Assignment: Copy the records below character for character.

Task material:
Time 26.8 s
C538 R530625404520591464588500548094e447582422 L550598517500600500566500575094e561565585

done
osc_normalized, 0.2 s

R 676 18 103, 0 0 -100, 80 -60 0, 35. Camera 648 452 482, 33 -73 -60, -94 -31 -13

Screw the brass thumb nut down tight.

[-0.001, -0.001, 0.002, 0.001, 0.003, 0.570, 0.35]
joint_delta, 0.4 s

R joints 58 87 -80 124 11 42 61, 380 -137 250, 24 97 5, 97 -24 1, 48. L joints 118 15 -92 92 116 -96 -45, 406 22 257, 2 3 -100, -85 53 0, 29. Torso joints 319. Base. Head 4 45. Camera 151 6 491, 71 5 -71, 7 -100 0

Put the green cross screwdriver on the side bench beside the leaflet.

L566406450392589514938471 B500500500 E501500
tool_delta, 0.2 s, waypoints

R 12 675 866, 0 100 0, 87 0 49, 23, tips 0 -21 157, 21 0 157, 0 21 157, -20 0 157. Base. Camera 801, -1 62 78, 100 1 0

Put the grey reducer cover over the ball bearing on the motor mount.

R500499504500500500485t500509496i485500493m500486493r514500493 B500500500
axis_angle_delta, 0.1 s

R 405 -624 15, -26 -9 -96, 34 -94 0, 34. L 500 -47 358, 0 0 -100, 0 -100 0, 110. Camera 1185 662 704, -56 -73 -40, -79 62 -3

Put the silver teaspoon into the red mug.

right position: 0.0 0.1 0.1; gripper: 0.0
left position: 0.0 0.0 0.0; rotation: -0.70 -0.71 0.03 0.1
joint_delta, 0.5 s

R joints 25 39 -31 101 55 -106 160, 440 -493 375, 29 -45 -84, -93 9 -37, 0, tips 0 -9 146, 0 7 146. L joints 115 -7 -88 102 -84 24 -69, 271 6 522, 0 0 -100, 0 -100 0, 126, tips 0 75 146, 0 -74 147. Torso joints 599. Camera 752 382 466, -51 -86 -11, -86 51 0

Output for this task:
Time 26.8 s
C538 R530625404520591464588500548094e447582422 L550598517500600500566500575094e561565585

done
osc_normalized, 0.2 s

R 676 18 103, 0 0 -100, 80 -60 0, 35. Camera 648 452 482, 33 -73 -60, -94 -31 -13

Screw the brass thumb nut down tight.

[-0.001, -0.001, 0.002, 0.001, 0.003, 0.570, 0.35]
joint_delta, 0.4 s

R joints 58 87 -80 124 11 42 61, 380 -137 250, 24 97 5, 97 -24 1, 48. L joints 118 15 -92 92 116 -96 -45, 406 22 257, 2 3 -100, -85 53 0, 29. Torso joints 319. Base. Head 4 45. Camera 151 6 491, 71 5 -71, 7 -100 0

Put the green cross screwdriver on the side bench beside the leaflet.

L566406450392589514938471 B500500500 E501500
tool_delta, 0.2 s, waypoints

R 12 675 866, 0 100 0, 87 0 49, 23, tips 0 -21 157, 21 0 157, 0 21 157, -20 0 157. Base. Camera 801, -1 62 78, 100 1 0

Put the grey reducer cover over the ball bearing on the motor mount.

R500499504500500500485t500509496i485500493m500486493r514500493 B500500500
axis_angle_delta, 0.1 s

R 405 -624 15, -26 -9 -96, 34 -94 0, 34. L 500 -47 358, 0 0 -100, 0 -100 0, 110. Camera 1185 662 704, -56 -73 -40, -79 62 -3

Put the silver teaspoon into the red mug.

right position: 0.0 0.1 0.1; gripper: 0.0
left position: 0.0 0.0 0.0; rotation: -0.70 -0.71 0.03 0.1
joint_delta, 0.5 s

R joints 25 39 -31 101 55 -106 160, 440 -493 375, 29 -45 -84, -93 9 -37, 0, tips 0 -9 146, 0 7 146. L joints 115 -7 -88 102 -84 24 -69, 271 6 522, 0 0 -100, 0 -100 0, 126, tips 0 75 146, 0 -74 147. Torso joints 599. Camera 752 382 466, -51 -86 -11, -86 51 0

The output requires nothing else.